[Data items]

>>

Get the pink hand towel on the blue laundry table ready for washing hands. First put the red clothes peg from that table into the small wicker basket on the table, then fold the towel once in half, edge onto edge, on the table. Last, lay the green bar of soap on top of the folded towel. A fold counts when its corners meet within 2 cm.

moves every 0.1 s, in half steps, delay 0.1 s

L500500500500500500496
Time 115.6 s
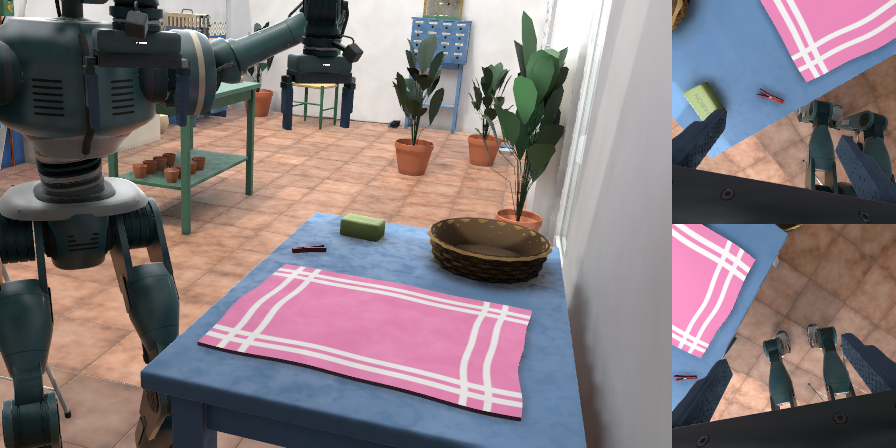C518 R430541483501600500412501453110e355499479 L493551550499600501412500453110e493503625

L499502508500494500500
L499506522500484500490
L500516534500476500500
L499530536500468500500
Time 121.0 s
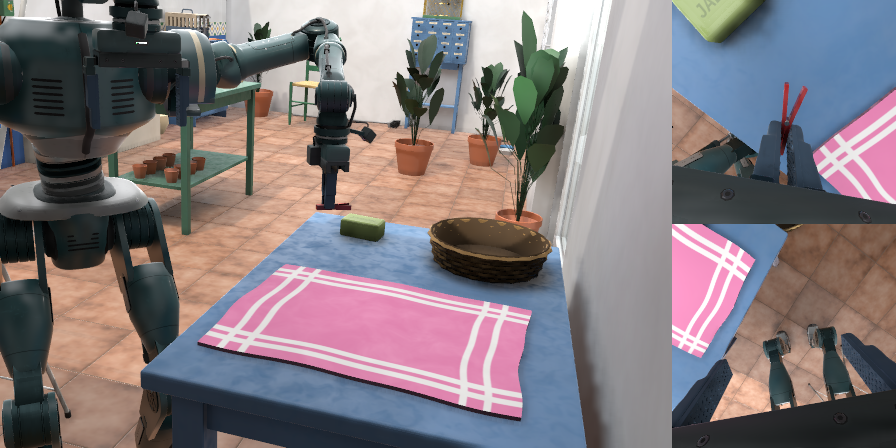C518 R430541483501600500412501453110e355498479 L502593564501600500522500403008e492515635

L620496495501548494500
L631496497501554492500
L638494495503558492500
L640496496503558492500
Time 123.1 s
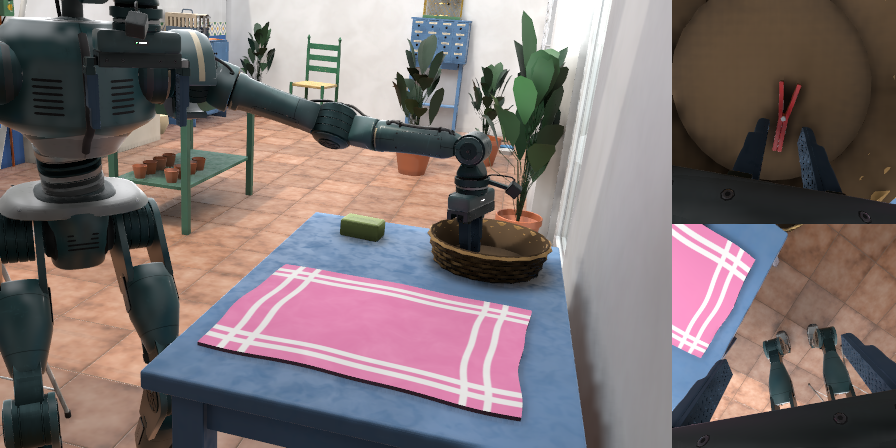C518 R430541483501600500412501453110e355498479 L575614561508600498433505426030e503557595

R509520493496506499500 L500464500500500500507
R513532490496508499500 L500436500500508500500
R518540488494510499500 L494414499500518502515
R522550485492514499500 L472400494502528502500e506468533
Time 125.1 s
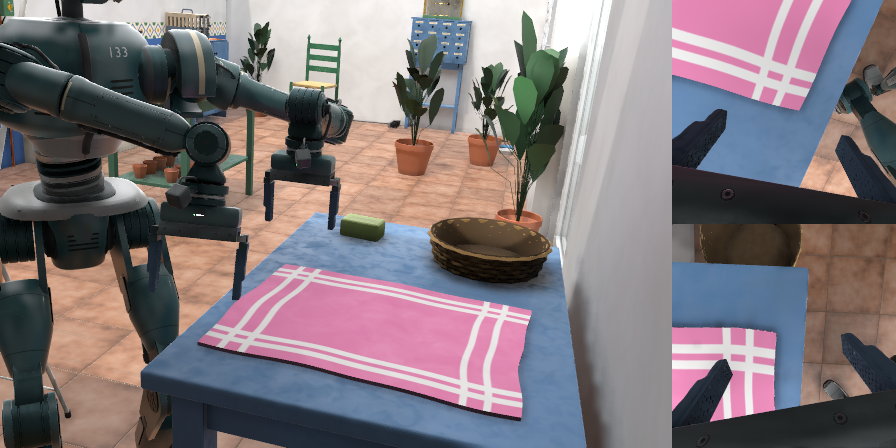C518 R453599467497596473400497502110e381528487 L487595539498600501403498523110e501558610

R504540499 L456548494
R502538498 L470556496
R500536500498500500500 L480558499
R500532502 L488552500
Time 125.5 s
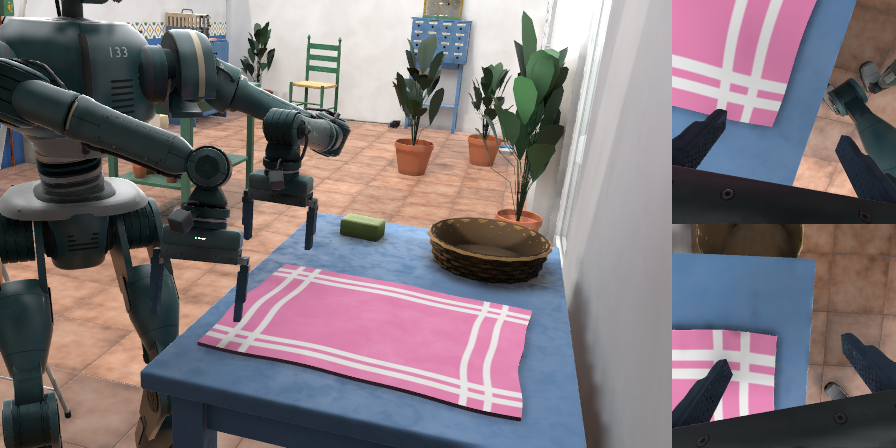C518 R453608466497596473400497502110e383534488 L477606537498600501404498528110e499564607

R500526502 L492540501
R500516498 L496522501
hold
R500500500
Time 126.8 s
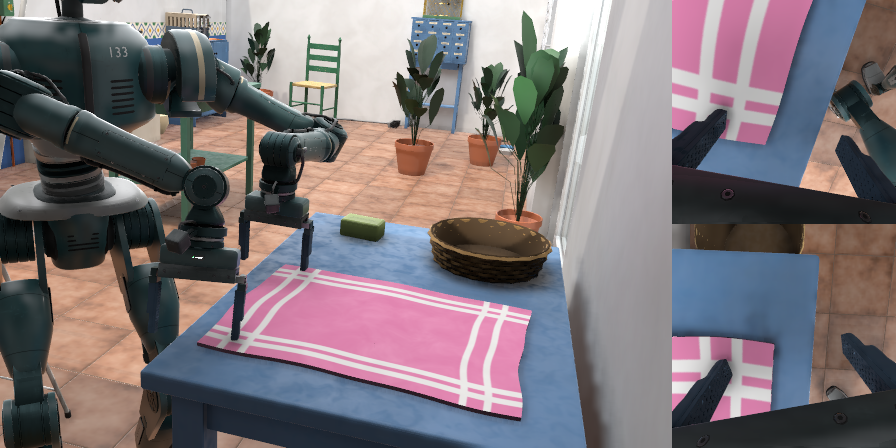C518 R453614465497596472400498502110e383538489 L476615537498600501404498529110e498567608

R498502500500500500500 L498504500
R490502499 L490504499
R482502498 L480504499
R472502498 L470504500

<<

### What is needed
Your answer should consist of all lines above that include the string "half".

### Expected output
Get the pink hand towel on the blue laundry table ready for washing hands. First put the red clothes peg from that table into the small wicker basket on the table, then fold the towel once in half, edge onto edge, on the table. Last, lay the green bar of soap on top of the folded towel. A fold counts when its corners meet within 2 cm.
moves every 0.1 s, in half steps, delay 0.1 s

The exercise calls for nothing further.